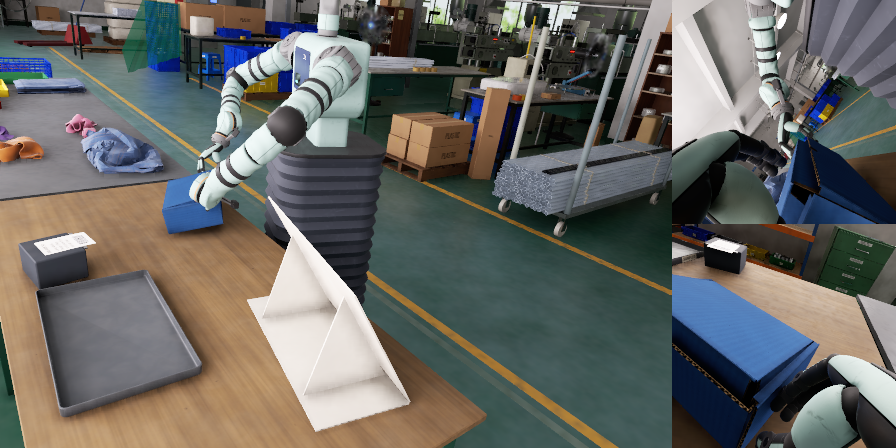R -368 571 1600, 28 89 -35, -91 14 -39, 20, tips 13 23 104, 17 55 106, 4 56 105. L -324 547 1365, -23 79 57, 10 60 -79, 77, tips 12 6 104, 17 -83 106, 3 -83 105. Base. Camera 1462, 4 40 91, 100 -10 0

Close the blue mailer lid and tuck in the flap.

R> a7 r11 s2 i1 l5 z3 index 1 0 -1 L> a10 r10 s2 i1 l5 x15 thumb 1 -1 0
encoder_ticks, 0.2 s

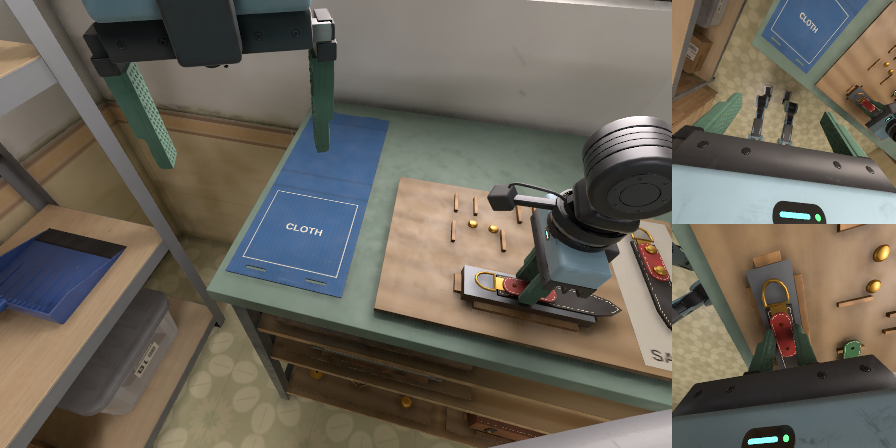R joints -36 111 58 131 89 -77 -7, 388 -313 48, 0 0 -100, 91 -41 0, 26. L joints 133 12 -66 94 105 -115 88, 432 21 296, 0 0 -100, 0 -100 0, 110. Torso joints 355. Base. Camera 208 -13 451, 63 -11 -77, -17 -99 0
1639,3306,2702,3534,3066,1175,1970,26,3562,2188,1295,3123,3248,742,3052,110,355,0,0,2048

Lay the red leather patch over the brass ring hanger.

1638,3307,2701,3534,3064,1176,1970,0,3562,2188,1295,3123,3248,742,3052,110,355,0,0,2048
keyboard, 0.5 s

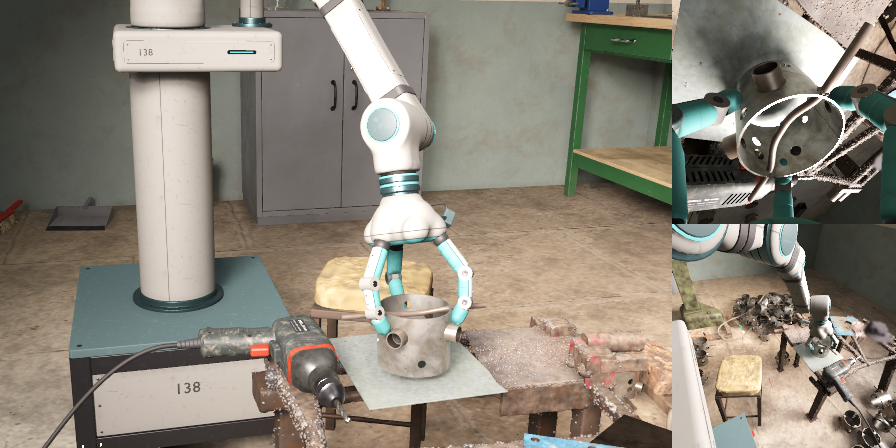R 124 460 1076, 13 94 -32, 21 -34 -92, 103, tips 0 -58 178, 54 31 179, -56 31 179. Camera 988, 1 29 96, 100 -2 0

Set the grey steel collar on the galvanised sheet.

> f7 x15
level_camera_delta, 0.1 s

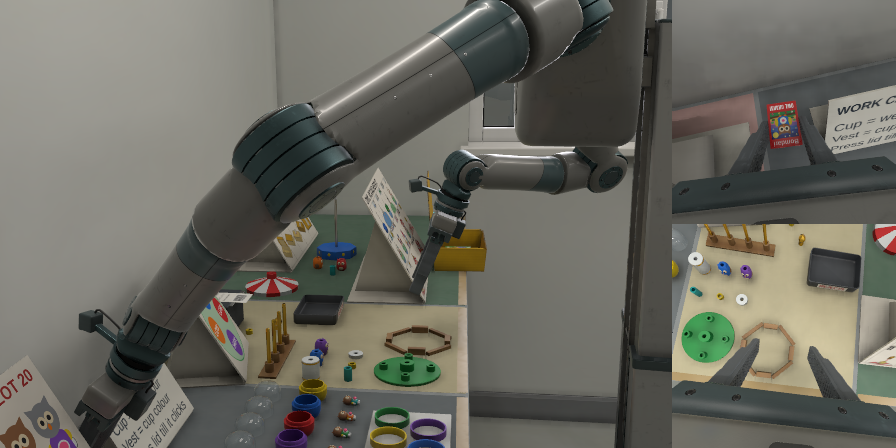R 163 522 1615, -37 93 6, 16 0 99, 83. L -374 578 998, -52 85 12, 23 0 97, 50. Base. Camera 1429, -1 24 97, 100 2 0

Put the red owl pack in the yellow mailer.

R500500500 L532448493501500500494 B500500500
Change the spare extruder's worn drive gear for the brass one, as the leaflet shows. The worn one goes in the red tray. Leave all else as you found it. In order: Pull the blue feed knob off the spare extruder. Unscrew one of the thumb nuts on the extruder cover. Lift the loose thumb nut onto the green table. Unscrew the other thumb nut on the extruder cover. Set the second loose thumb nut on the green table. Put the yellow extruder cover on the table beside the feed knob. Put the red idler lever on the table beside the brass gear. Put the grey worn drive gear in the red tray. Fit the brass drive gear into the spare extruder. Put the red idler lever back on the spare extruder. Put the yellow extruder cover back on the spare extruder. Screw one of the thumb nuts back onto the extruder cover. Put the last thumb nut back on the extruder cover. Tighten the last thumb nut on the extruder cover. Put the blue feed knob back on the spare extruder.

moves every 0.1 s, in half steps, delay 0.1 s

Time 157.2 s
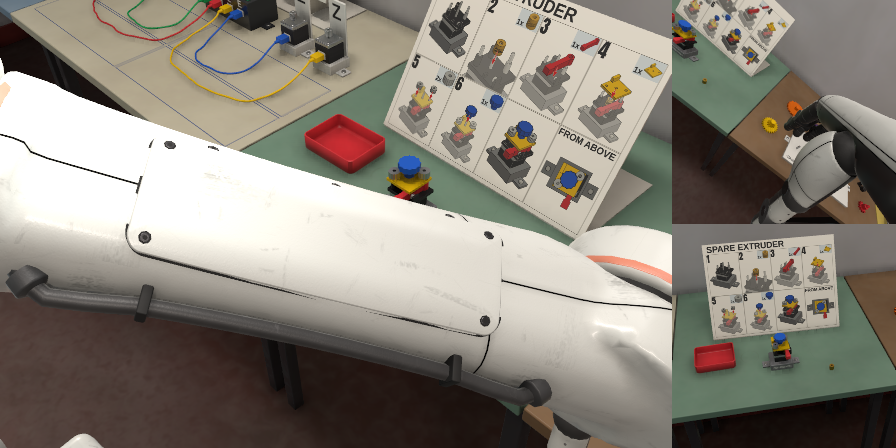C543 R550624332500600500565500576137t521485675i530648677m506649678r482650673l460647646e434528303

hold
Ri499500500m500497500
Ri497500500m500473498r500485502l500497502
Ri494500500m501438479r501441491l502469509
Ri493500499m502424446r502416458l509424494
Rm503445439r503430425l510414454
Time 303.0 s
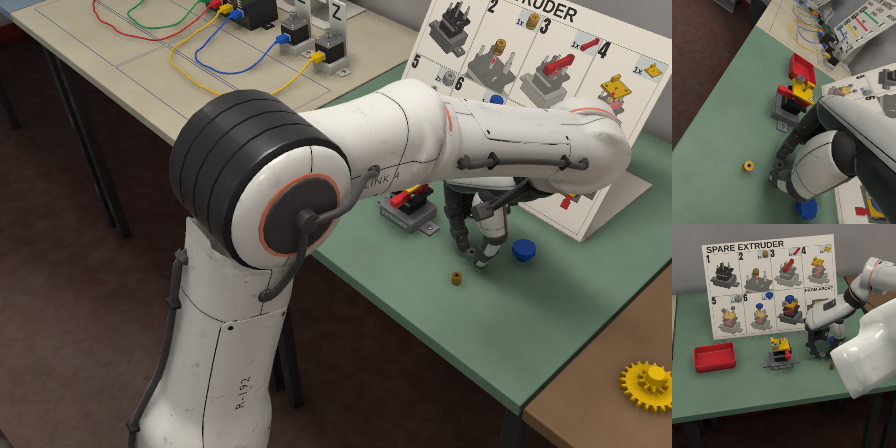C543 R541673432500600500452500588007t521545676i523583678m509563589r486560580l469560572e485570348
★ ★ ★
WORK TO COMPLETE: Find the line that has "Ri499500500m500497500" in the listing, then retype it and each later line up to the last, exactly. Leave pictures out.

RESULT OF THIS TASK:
Ri499500500m500497500
Ri497500500m500473498r500485502l500497502
Ri494500500m501438479r501441491l502469509
Ri493500499m502424446r502416458l509424494
Rm503445439r503430425l510414454
Time 303.0 s
C543 R541673432500600500452500588007t521545676i523583678m509563589r486560580l469560572e485570348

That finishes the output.